Viene quindi scaldata la punta della canna alla fiamma del bruciatore avendo cura di ruotare continuamente la materia fusa intorno a un bastoncino di rame per dare alla perla la forma tondeggiante desiderata creandone il foro.
Con pinze e forbici l’artigiano farà poi piccoli tagli e incisioni, mentre con uno stampo potrà modellare le perle in modo più preciso come forma e dimensione.
Il raffreddamento è un momento delicato perché lo shock termico può sempre causare rotture. Per questo motivo le perle vengono messe a freddare in un contenitore con perlite, materiale espanso di origine vulcanica, che permette di raffreddarle lentamente senza rischi.
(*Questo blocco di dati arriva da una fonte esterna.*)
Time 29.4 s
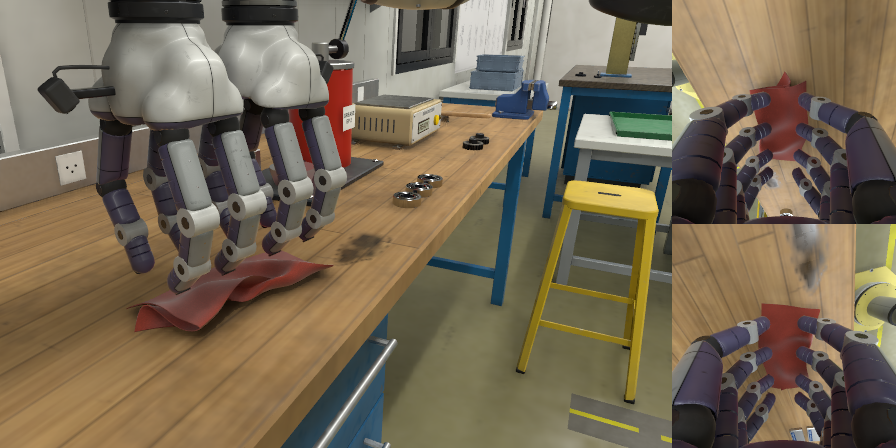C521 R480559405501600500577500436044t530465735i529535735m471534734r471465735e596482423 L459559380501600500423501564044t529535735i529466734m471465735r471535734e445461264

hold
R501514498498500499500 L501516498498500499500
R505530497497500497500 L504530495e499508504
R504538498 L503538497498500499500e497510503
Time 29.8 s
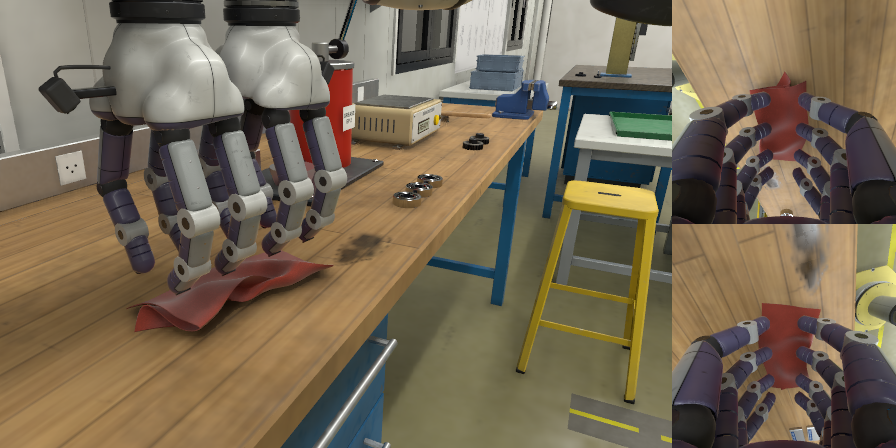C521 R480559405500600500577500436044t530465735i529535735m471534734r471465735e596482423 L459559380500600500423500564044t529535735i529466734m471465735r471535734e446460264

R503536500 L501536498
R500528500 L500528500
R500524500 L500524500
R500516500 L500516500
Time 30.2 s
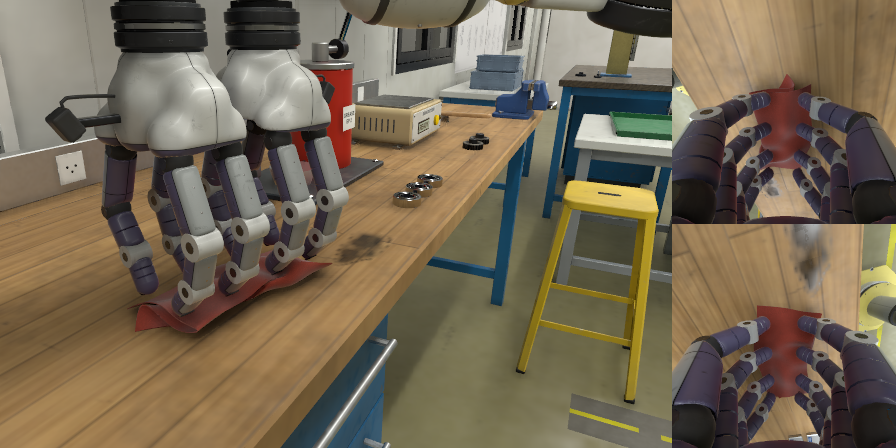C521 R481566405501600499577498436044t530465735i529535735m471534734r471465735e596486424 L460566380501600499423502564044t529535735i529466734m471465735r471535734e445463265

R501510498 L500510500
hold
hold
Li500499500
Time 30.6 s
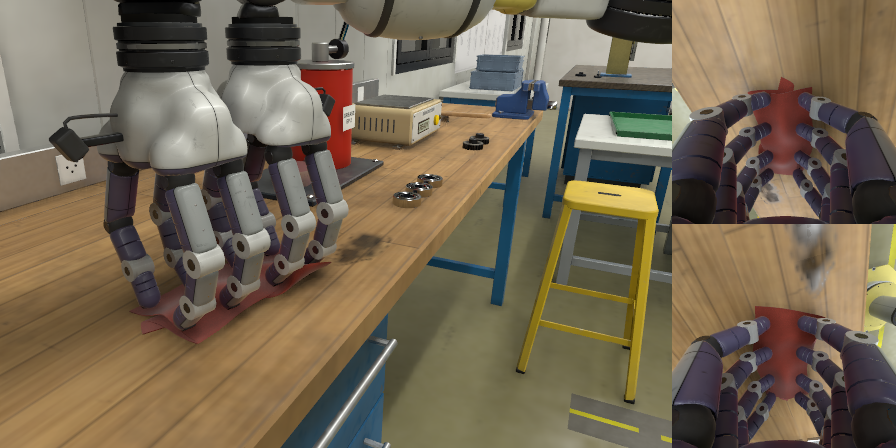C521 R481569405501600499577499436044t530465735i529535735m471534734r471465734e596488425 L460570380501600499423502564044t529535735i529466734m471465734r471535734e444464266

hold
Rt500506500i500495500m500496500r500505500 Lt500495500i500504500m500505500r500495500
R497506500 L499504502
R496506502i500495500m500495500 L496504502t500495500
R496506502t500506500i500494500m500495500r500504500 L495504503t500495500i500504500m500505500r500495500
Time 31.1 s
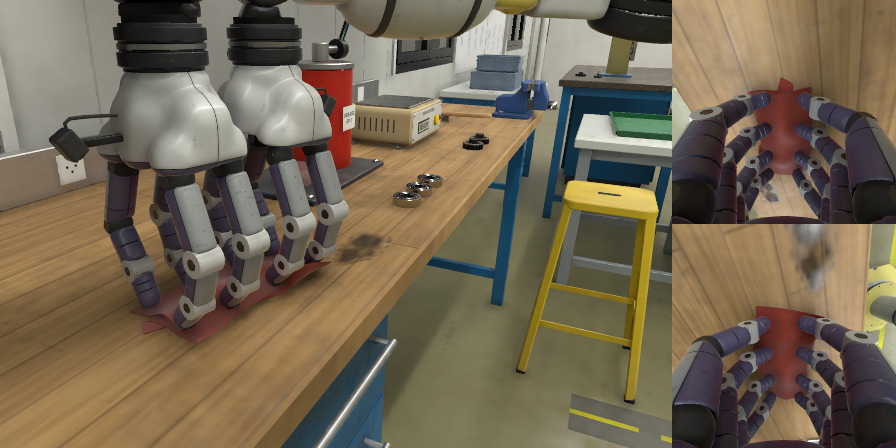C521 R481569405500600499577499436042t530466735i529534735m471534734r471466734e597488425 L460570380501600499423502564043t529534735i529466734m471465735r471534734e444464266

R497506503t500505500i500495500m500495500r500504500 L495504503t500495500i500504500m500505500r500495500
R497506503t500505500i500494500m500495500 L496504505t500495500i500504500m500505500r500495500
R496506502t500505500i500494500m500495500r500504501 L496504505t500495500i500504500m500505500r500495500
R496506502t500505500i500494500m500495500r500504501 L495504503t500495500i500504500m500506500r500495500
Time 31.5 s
La creazione dei gioielli di Mari-Ayni
“La mia relazione con Murano è stata sottile e profonda – mi dice Mari – potrei dire che Murano mi apparteneva.
Quando ero giovane mi incantavo a veder realizzare le perle a lume, mi sembrava una magia.
Andavo per le calli di Murano a caccia di questi artigiani che all’epoca erano numerosi ma sempre nascosti. Addentrarsi nelle calli e scovarli era per me un piacere incredibile.
I turisti all’epoca vedevano facilmente soffiare un vaso, o creare piccoli animali ma l’arte di fare le perle era custodita gelosamente. Ogni artigiano poi si era specializzato in particolari effetti affinando tecniche personali che distinguevano le sue perle da quelle di tutti gli altri.
Oggi, purtroppo questi laboratori da settanta che erano quando ho iniziato a conoscerli quaranta anni fa, sono rimasti solo in sette. Decimati dall’arrivo dell’euro e dalla crisi, oggi quelli rimasti durano molta fatica ad andare avanti e per questo per me è ancora più importante che questa arte non si perda.”
“Attualmente mi servo di un laboratorio storico col quale ho instaurato una bella collaborazione; io suggerisco gli effetti che mi piacerebbe ottenere e loro studiano le perle su misura per me. Abbiamo un ottimo rapporto, mi hanno praticamente visto crescere…
Negli anni ho creato tante composizioni ed effetti diversi per le mie collane, per i bracciali, gli orecchini e gli anelli. Inserisco elementi in metallo anallergico, sperimento, creo, invento modelli sempre nuovi che mi piace chiamare con nomi evocativi e di buon auspicio. Una volta feci provare una collana a una signora e quando le dissi che quel modello si chiamava “sorriso” lei iniziò a sorridere e la comprò con ancora più grande gioia.”
A Mari piace rapportarsi con la gente, le fiere sono per lei un momento di grande soddisfazione; disegnare lo stand, studiare l’esposizione dei suoi prodotti le da ancora una grande carica.
“Ricordo con grande piacere le fiere campionarie – conclude Mari – in Francia a Bordeaux, in Inghilterra, ma anche in Italia, la fiera del Levante a Bari, l’artigianato a Firenze, la fiera di Cagliari, tutti momenti che mi hanno ripagato dell’impegno regalandomi grandi soddisfazioni e divertimento”.